Showing posts with label Li-Young Lee. Show all posts
Showing posts with label Li-Young Lee. Show all posts

Sunday, May 11, 2008

The Sunday Salon: Housewarming

This isn't my first Sunday Salon, but it is the first one here on SmallWorld Reads. I decided I needed a separate space for my reading life, as the books were crowding out my regular blog.

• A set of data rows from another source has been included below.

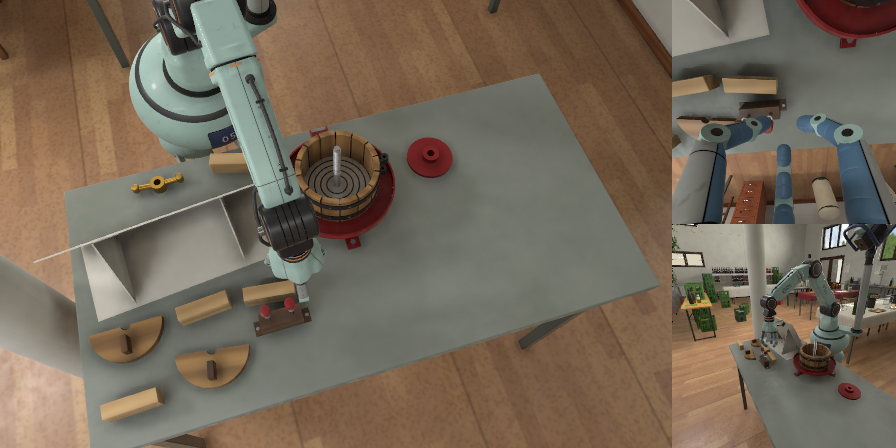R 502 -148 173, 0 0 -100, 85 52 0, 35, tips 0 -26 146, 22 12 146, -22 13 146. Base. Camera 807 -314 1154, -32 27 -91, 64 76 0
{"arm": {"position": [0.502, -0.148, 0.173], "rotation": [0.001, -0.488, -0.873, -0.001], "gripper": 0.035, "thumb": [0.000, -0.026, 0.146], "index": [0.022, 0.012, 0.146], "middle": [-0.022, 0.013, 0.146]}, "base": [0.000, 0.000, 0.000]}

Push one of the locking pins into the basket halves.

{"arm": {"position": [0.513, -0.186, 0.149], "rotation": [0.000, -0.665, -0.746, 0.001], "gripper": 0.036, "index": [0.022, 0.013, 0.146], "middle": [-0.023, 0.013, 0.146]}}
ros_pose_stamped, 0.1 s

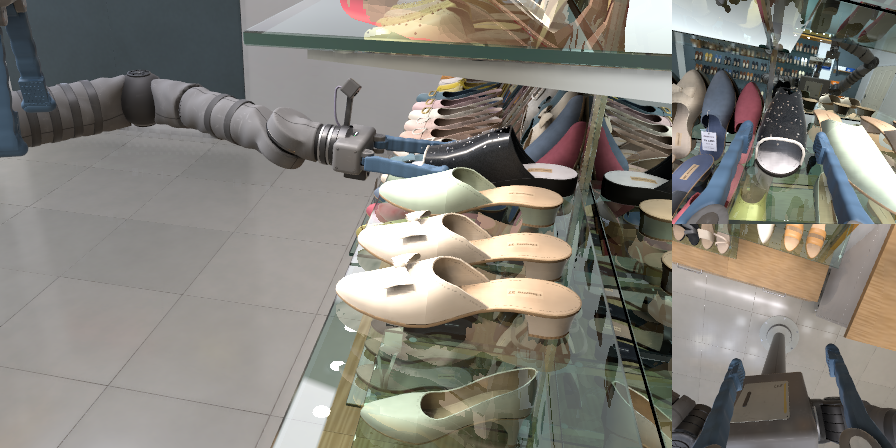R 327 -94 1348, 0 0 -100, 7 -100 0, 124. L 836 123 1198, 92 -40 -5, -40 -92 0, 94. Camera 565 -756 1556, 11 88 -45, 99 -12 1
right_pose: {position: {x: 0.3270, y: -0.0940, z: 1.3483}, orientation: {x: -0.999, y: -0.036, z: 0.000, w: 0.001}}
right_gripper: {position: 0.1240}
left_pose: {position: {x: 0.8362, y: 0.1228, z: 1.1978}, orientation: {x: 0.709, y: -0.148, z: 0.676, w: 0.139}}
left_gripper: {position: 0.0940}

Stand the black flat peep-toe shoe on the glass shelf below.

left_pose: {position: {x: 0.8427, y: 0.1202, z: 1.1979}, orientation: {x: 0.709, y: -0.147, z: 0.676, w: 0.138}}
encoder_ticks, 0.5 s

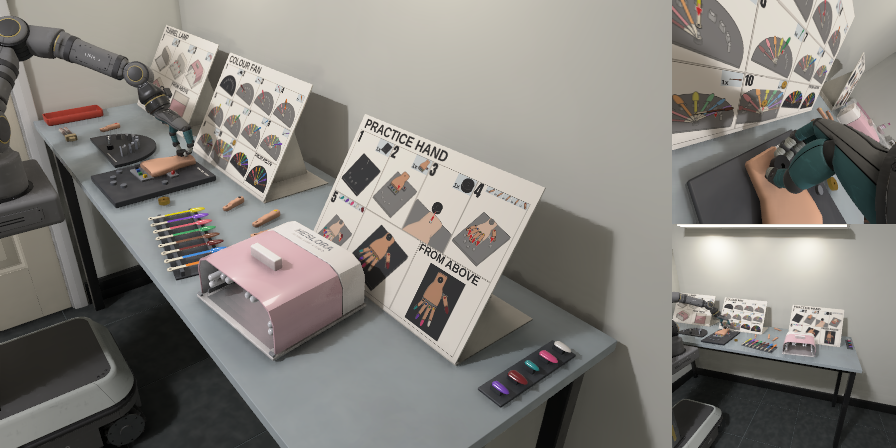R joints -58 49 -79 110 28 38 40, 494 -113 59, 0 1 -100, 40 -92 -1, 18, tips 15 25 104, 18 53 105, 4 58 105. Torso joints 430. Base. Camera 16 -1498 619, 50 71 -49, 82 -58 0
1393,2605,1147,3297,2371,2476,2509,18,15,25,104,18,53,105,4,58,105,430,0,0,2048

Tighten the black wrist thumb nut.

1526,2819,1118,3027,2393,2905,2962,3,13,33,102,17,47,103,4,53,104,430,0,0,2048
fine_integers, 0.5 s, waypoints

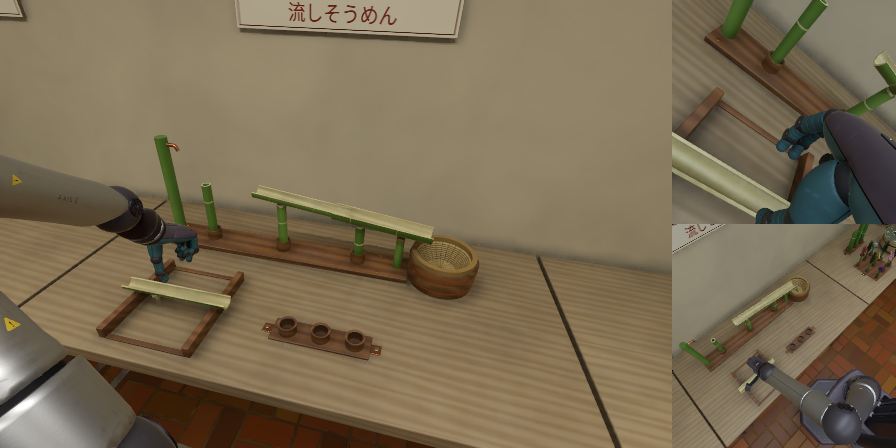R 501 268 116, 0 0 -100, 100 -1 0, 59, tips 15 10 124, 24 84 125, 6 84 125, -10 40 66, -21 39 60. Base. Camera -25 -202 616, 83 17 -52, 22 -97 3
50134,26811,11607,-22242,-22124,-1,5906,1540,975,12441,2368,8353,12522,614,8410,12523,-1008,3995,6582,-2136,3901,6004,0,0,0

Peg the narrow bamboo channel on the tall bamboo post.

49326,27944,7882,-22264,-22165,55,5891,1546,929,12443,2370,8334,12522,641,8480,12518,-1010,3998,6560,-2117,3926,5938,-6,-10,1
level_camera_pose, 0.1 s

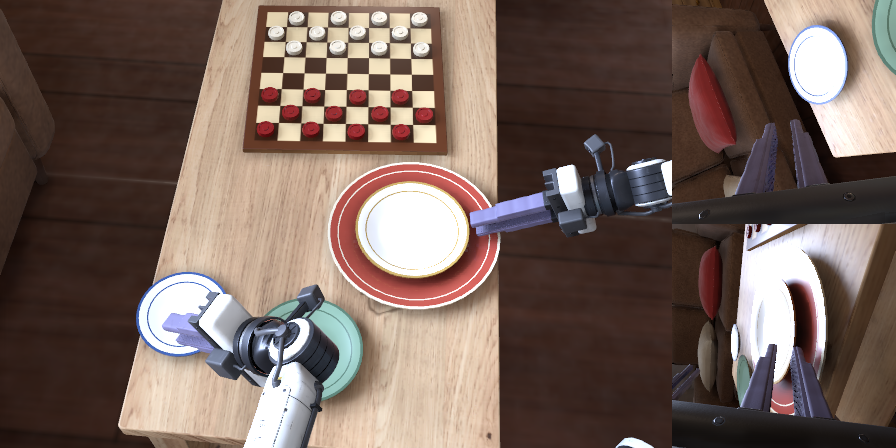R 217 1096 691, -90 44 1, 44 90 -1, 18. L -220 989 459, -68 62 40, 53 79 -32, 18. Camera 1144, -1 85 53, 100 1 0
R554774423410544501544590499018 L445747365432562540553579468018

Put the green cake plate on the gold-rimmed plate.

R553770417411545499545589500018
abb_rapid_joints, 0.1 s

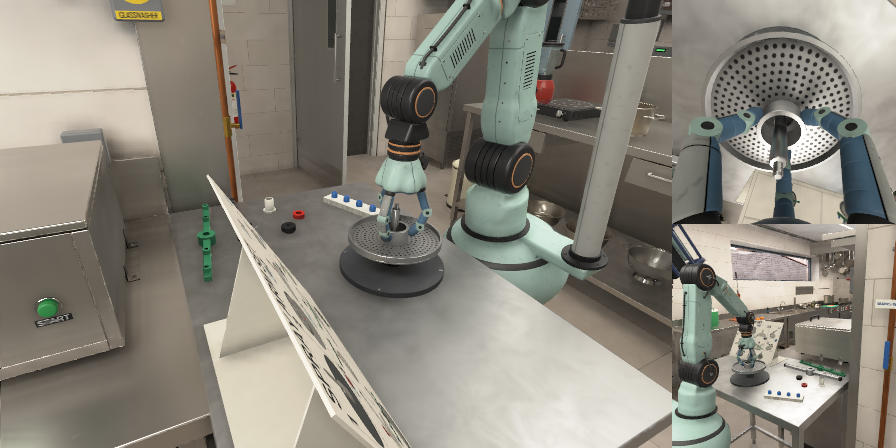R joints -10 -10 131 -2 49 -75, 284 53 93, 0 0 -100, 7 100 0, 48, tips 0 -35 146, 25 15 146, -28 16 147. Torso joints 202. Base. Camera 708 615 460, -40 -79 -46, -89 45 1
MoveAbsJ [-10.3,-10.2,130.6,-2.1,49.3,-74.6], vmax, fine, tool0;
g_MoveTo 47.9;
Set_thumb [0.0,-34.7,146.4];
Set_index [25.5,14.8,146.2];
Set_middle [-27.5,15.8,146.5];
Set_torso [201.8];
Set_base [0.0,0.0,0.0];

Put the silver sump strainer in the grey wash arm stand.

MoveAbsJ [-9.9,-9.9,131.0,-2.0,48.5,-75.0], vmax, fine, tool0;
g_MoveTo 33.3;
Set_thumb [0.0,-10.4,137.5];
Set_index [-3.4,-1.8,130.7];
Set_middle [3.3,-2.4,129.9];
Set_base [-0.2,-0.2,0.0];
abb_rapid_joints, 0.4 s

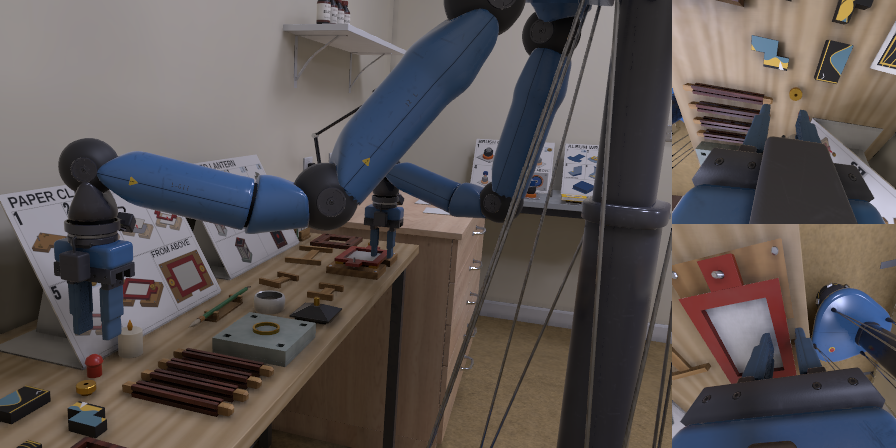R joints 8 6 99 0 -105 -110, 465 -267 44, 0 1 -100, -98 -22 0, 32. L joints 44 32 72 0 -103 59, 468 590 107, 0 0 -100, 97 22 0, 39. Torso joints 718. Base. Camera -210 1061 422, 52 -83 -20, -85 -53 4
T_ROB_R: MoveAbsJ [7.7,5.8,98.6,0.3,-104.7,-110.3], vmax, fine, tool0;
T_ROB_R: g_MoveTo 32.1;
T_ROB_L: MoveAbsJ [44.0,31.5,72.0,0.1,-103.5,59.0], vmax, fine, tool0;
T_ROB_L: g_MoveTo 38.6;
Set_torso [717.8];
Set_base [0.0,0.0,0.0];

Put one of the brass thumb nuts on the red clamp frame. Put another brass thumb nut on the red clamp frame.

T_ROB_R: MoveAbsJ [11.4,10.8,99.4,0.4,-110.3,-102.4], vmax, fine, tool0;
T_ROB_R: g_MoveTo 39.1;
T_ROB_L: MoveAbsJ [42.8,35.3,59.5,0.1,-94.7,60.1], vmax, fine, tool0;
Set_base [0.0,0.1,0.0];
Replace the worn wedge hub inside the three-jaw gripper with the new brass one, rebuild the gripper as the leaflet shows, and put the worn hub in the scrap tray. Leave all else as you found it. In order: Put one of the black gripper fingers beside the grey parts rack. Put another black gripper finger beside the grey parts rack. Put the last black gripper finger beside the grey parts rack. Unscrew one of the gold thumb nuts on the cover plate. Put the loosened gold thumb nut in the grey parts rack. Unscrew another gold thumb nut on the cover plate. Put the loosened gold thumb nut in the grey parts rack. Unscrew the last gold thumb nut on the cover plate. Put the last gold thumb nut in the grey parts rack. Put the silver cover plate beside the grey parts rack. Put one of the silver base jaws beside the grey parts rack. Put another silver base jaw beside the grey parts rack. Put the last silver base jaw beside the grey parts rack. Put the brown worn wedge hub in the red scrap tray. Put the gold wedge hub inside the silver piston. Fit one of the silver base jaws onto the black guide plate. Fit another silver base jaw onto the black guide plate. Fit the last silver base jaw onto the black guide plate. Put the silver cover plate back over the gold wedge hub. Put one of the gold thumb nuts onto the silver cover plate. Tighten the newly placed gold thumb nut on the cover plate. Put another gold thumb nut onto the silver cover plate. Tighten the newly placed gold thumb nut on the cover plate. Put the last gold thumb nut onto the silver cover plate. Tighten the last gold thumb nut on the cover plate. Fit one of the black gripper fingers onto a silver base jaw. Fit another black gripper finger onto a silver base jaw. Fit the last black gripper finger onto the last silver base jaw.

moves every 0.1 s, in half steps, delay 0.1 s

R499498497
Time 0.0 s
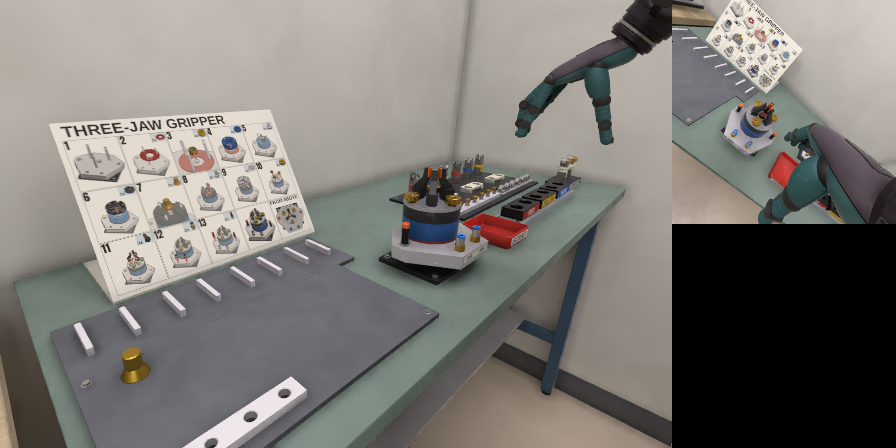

In my real life—although I think about, read about, and talk about books a lot—I really only read in the evenings after the kids are in bed. (Well, except for all the reading I do with the kids.) So this is my after-hours, evening space now, devoted entirely to reading and writing. I am slowly working on transferring my book reviews over here, but that will likely take awhile.

In the meantime, I finished Susan's Breen's The Fiction Class this week. I was pleasantly surprised by this book that I pulled off the library shelf without a recommendation. Here is my review.

I'm taking full advantage of Mother's Day today. I've already read a few chapters of John Grisham's The Appeal and taken a nap. When I woke up from my nap, I thought about Li-Young Lee's book of poetry, Rose. I thought I remembered a poem he'd written about his mother. Of course I had to read the whole collection because you can't stop reading Li-Young Lee. The poem I was thinking about is called "Early in the Morning," in which Lee describes the ritual of his mother's hair pinning:

Early in the Morning

While the long grain is softening
in the water, gurgling
over a low stove flame, before
the salted Winter Vegetable is sliced
for breakfast, before the birds,
my mother glides an ivory comb
through her hair, heavy
and black as calligrapher's ink.

She sits at the foot of the bed.
My father watches, listens for
the music of comb
against hair.

My mother combs,
pulls her hair back
tight, rolls it
around two fingers, pins it
in a bun to the back of her head.
For half a hundred years she has done this.
My father likes to see it like this.
He says it is kempt.

But I know
it is because of the way
my mother's hair falls
when he pulls the pins out.
Easily, like the curtains
when they untie them in the evening.

-- Li-Young Lee, ©1986

I love this book, and while the relationship between Lee's mother and father does play prominently throughout, it is the memory of his father that graces nearly every poem, unifying the whole collection. I was first introduced to the poetry of Li-Young Lee in graduate school, and during my time in graduate school he did a reading at the university. I loved the way he read his poems, clearly, softly, lyrically, exactly like his written voice. His imagery is powerful, his language precise and beautiful. My favorite in Rose is called "From Blossoms." For me, growing up in orchards, this poem is the perfect expression of a joyful life:

From Blossoms

From blossoms comes
this brown paper bag of peaches
we bought from the boy
at the bend in the road where we turned toward
signs painted Peaches.

From laden boughs, from hands,
from sweet fellowship in the bins,
comes nectar at the roadside, succulent
peaches we devour, dusty skin and all,
comes the familiar dust of summer, dust we eat.

O, to take what we love inside,
to carry within us an orchard, to eat
not only the skin, but the shade,
not only the sugar, but the days, to hold
the fruit in our hands, adore it, then bite into
the round jubilance of peach.

There are days we live
as if death were nowhere
in the background; from joy
to joy to joy, from wing to wing,
from blossom to blossom to
impossible blossom, to sweet impossible blossom.

- Li-Young Lee ©1986

And so. I'm off for a short vacation to Colonial Williamsburg this week, which means a long car trip with Dr. H. driving, the kids watching DVDs, and me reading. I've got a good stack of books to bring with me: The Appeal (Grisham), Paula (Isabel Allende), Astrid and Veronika (Linda Olsson), Kitchen Confidential (Anthony Bourdain), Stop Dressing Your Six-Year-Old Like a Skank (Celia Rivenbark), Winter Wheat (M. Walker) and New Stories from the South: 2007. I'm so glad I don't get car sick!